Comme un criminel amené au lieu du supplice, sait qu’il doit périr bientôt mais regarde sans cesse autour de lui et arrange son chapeau mal mis, de même Moscou continuait involontairement sa vie habituelle, bien que se sachant près de sa perte dès que seraient rompus tous ces rapports conditionnels de la vie auxquels on est accoutumé de se soumettre.

Pendant ces trois jours qui précédèrent l’occupation de Moscou, toute la famille Rostov était plongée en divers préparatifs. Le chef de la famille, le comte Ilia Andréiévitch, courait sans cesse dans la ville, récoltant de tous côtés des bruits qui circulaient, et dans la maison où il donnait des ordres superficiels et hâtifs pour les préparatifs du départ.

La comtesse qui surveillait l’emballage des objets était mécontente de tout et cherchait Pétia qui toujours la fuyait, et elle jalousait Natacha avec qui il passait son temps. Sonia seule s’occupait du côté pratique de l’emballage. Mais Sonia, tous ces derniers temps, était particulièrement triste et silencieuse. La lettre de Nicolas, dans laquelle il parlait de la princesse Marie, avait provoqué en sa présence des réflexions joyeuses de la comtesse qui, dans cette rencontre de la princesse Marie avec Nicolas, voyait la main de Dieu.

— Je ne me suis jamais réjouie, disait-elle, quand Bolkonskï était fiancé à Natacha, mais j’ai toujours désiré et j’ai le pressentiment que Nicolas épousera la princesse. Et ce serait bien !

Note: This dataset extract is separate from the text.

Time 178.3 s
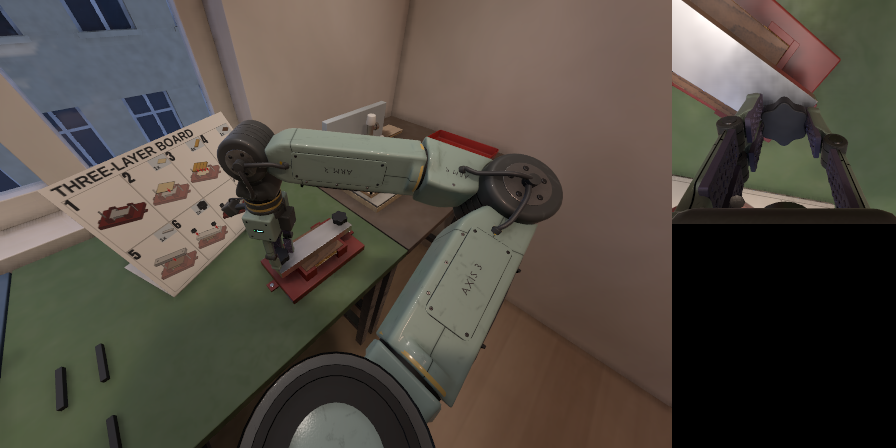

Sonia sentait que c’était la vérité, que le seul moyen de réparer les affaires des Rostov était un riche mariage et que la princesse était un beau parti. Mais cela lui était très pénible.

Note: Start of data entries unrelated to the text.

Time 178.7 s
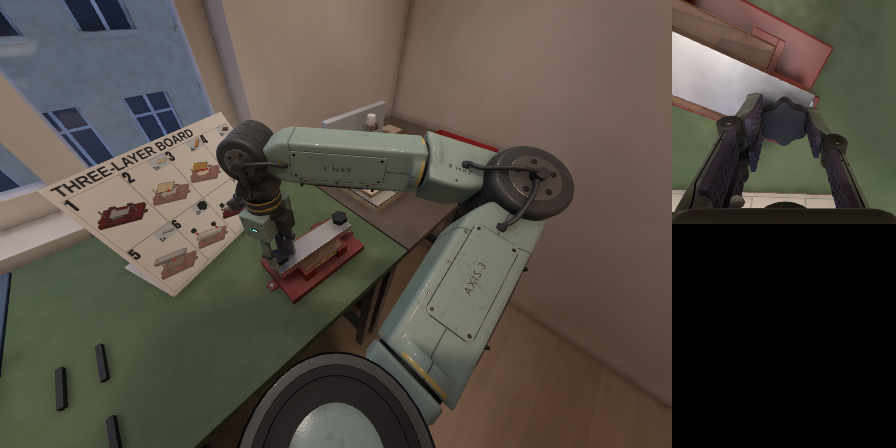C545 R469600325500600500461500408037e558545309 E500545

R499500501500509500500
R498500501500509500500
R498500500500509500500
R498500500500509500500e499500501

Malgré sa douleur ou peut-être à cause de sa douleur, elle avait pris sur elle tous les soins difficiles de l’emballage, et toute la journée elle était occupée. Le comte et la comtesse s’adressaient à elle quand ils voulaient ordonner quelque chose. Pétia et Natacha, au contraire, non seulement n’aidaient pas mais plutôt ennuyaient et dérangeaient tout le monde et emplissaient la maison de leurs cris, de leurs rires, de leur vacarme. Ils riaient et se réjouissaient non parce qu’ils avaient une raison quelconque, mais ils étaient gais et joyeux, et c’est pourquoi tout ce qui arrivait était pour eux un prétexte à la joie et au rire. Pétia se sentait gai parce que, parti de la maison enfant, il y revenait (tous le disaient) comme un brave. Il se sentait gai parce qu’il était à la maison, parce que de Bielaïa-Tzerkov où il n’y avait pas l’espoir d’aller au feu, il était à Moscou où bientôt on se battrait. Et surtout il était gai parce que Natacha, dont il suivait toujours l’humeur, était gaie. Et Natacha était gaie parce que depuis trop longtemps elle avait été triste et que maintenant rien ne lui rappelait la cause de sa tristesse : elle se sentait bien. Elle était encore gaie parce qu’il y avait quelqu’un qui l’admirait (l’admiration était son élément nécessaire, et Pétia l’admirait). Et principalement ils étaient gais parce que la guerre se rapprochait de Moscou, parce qu’on allait se battre aux remparts, parce qu’on distribuait des armes, parce que tous couraient, partaient quelque part, parce que, en général, il se passait quelque chose d’extraordinaire et que c’est toujours amusant surtout quand on est jeune.